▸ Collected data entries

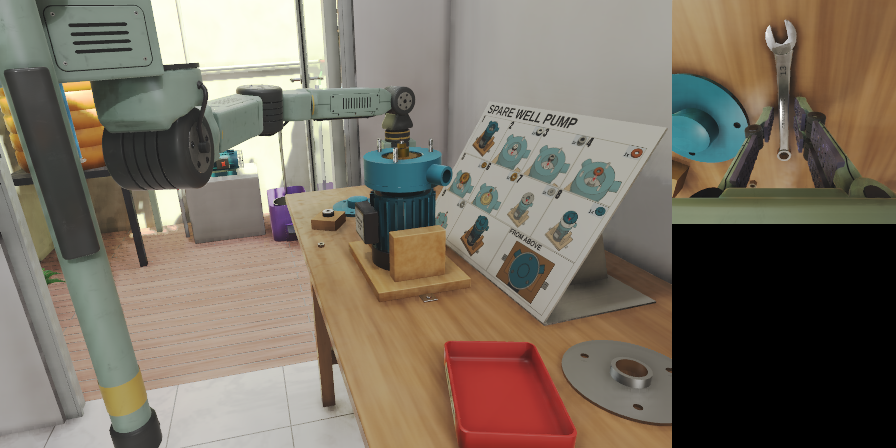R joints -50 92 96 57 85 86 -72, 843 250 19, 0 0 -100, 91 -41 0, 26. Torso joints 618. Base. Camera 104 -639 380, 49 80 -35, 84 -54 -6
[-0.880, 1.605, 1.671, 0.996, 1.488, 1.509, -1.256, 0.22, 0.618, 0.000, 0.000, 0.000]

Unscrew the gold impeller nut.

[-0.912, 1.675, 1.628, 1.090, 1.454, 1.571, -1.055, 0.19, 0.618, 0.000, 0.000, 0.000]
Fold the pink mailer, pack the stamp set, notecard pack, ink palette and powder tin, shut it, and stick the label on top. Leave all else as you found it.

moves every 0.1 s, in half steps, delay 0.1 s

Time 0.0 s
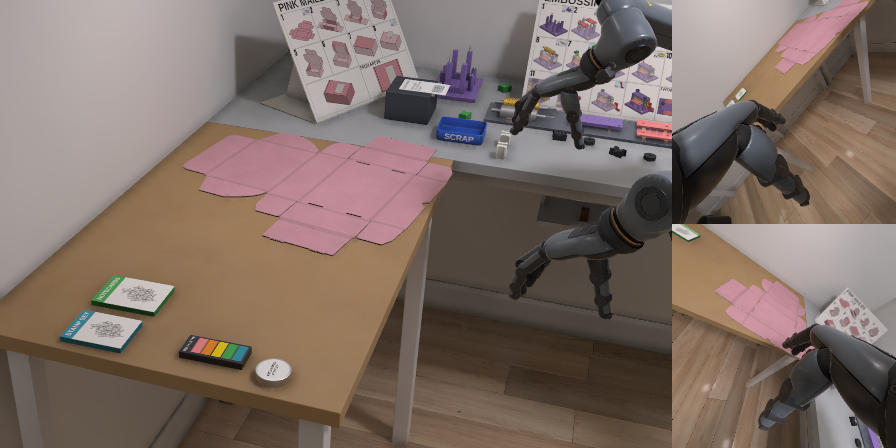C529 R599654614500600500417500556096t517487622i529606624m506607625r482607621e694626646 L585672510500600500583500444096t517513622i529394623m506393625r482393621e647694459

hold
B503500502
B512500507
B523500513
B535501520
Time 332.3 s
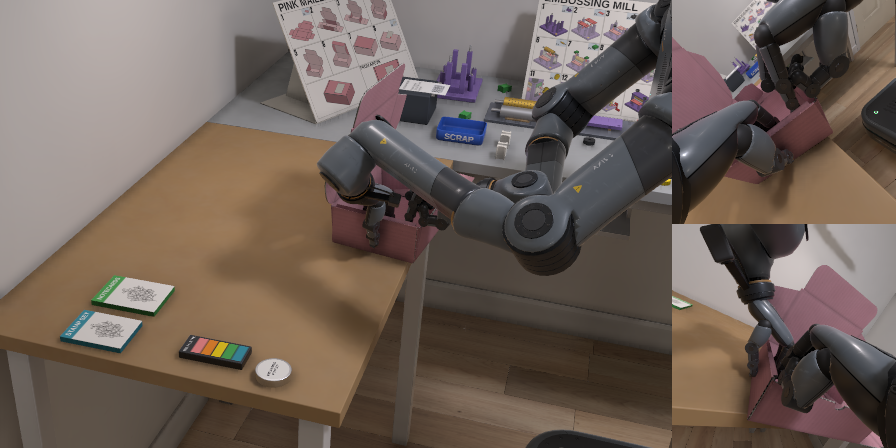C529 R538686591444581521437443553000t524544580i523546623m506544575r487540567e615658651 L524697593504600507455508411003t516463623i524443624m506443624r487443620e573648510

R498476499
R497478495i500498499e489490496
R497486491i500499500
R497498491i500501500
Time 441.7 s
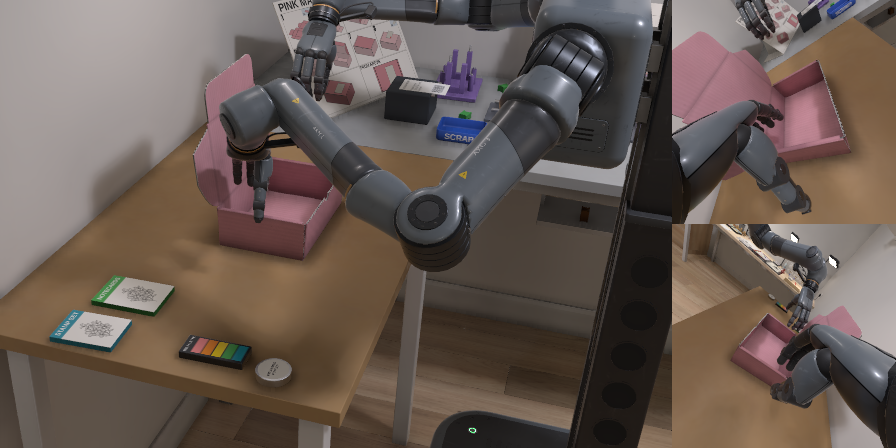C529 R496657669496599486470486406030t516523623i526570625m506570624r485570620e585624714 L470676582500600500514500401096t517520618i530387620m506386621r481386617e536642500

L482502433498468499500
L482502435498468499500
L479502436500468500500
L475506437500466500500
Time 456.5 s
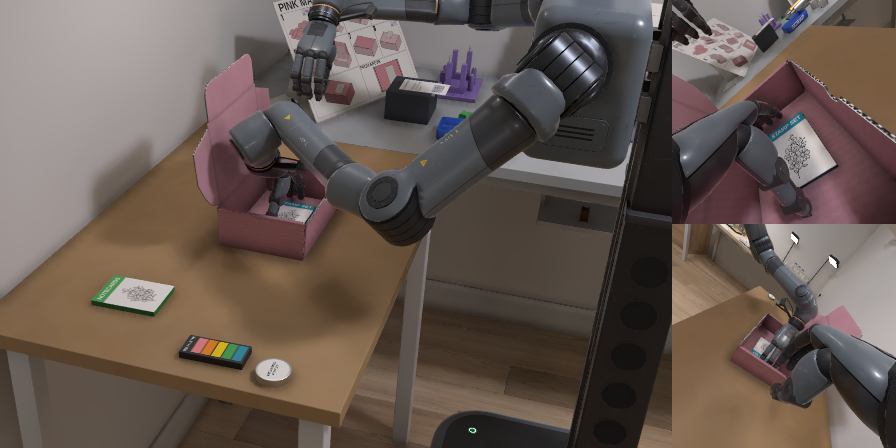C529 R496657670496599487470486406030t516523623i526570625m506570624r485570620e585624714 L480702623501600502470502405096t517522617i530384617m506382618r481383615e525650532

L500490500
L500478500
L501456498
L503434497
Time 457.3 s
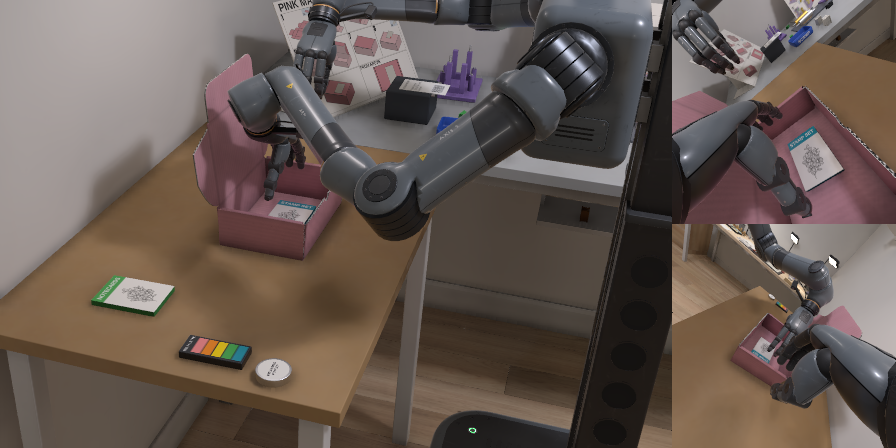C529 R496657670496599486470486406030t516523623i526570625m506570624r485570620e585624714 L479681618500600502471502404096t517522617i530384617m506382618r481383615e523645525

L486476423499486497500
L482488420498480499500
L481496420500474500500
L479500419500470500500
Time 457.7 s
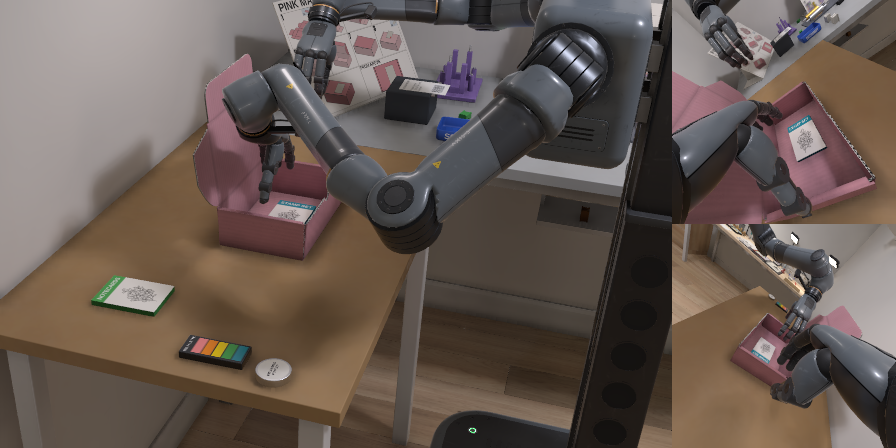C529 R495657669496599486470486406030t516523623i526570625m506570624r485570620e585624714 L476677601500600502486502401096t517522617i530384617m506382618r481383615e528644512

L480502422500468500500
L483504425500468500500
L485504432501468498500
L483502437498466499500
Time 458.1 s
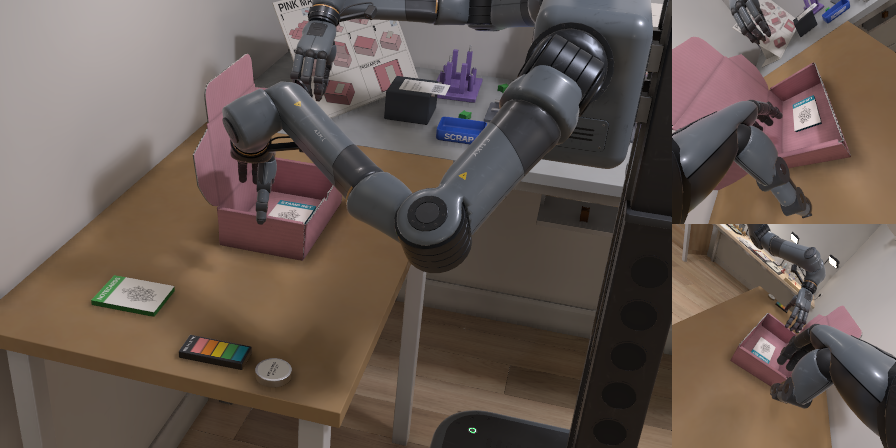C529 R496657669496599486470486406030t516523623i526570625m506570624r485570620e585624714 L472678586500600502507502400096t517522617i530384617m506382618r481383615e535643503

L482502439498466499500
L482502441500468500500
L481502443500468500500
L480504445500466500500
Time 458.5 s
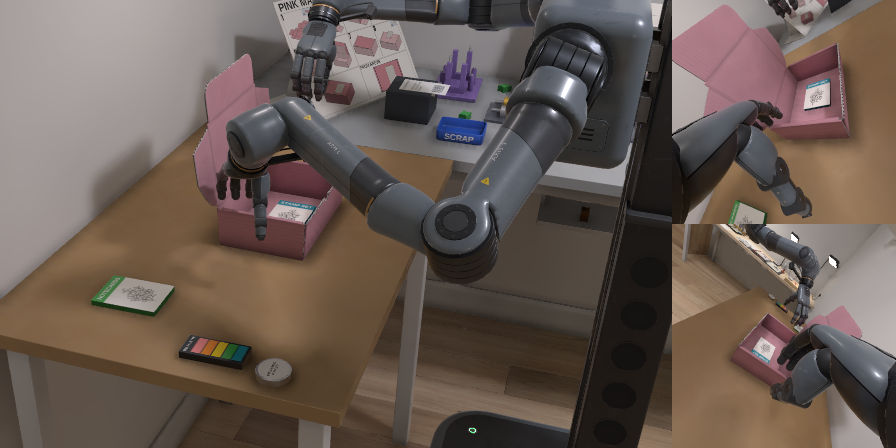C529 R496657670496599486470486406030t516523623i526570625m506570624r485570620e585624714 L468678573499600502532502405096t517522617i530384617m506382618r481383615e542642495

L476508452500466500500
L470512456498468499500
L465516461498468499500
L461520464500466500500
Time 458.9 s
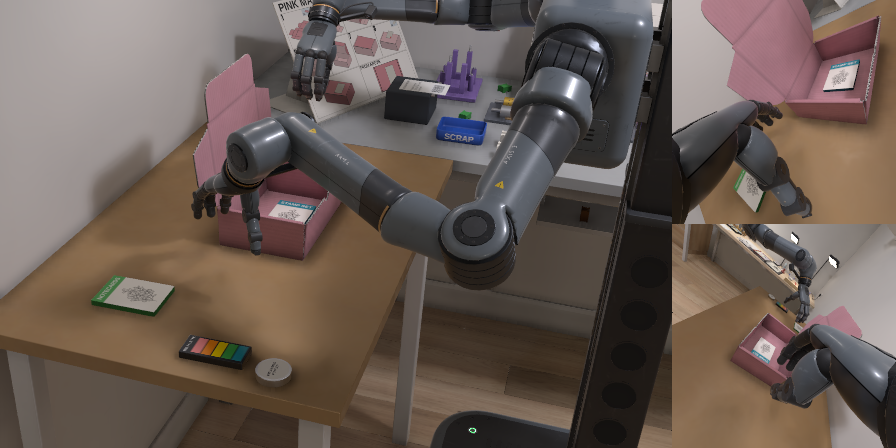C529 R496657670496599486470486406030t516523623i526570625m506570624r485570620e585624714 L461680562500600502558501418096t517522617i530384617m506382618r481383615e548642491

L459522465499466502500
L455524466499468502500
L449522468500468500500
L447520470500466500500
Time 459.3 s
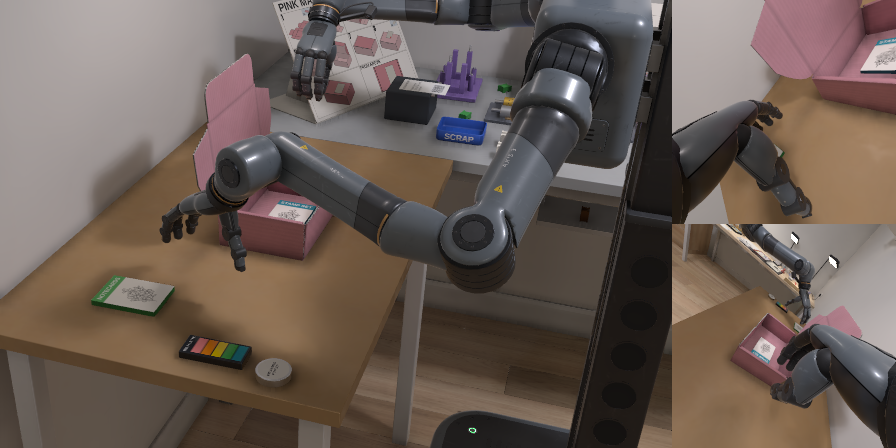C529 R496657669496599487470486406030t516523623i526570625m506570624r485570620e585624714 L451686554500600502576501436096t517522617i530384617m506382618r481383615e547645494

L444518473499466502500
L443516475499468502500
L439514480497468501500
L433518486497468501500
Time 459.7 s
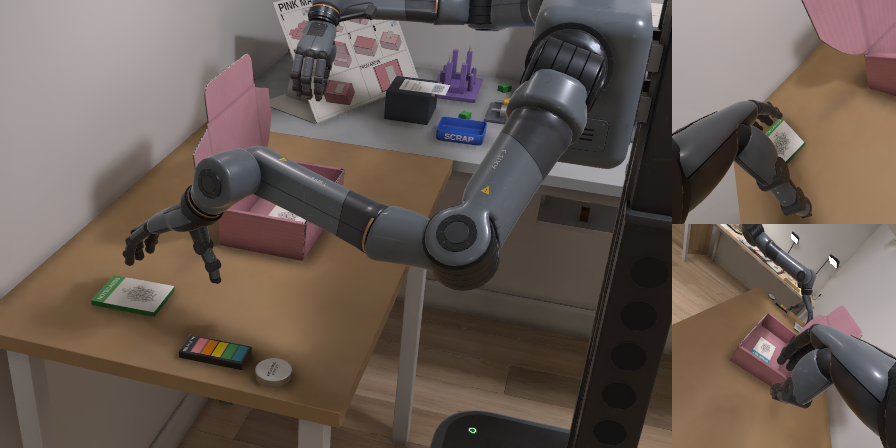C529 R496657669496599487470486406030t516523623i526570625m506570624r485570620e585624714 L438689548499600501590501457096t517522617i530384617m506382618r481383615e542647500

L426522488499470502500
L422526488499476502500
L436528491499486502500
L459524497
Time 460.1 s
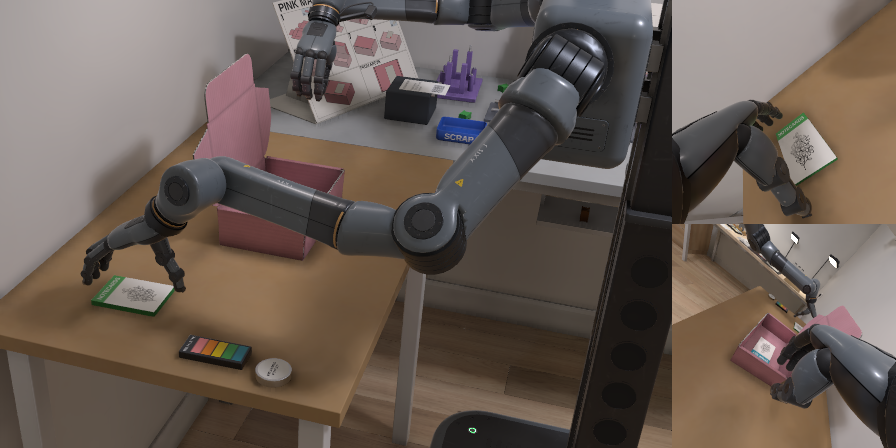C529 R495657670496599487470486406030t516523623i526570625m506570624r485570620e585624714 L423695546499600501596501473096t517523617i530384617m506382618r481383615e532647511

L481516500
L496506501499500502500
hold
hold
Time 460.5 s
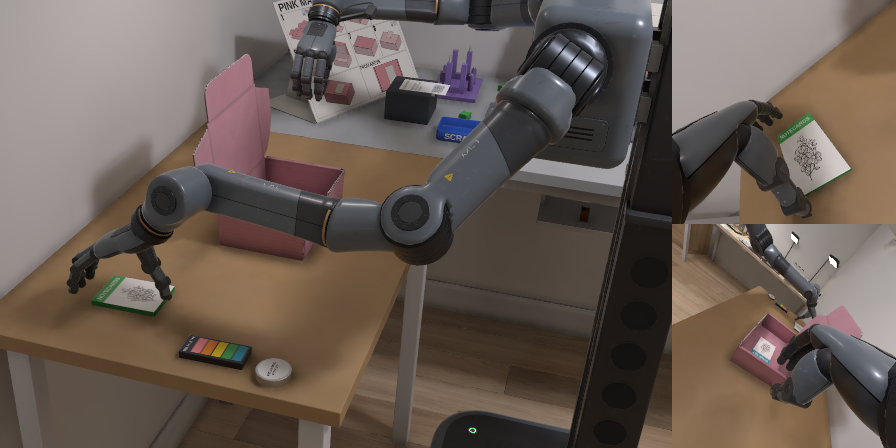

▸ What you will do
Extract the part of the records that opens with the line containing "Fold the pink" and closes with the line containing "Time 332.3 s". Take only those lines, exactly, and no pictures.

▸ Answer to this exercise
Fold the pink mailer, pack the stamp set, notecard pack, ink palette and powder tin, shut it, and stick the label on top. Leave all else as you found it.

moves every 0.1 s, in half steps, delay 0.1 s

Time 0.0 s
C529 R599654614500600500417500556096t517487622i529606624m506607625r482607621e694626646 L585672510500600500583500444096t517513622i529394623m506393625r482393621e647694459

hold
B503500502
B512500507
B523500513
B535501520
Time 332.3 s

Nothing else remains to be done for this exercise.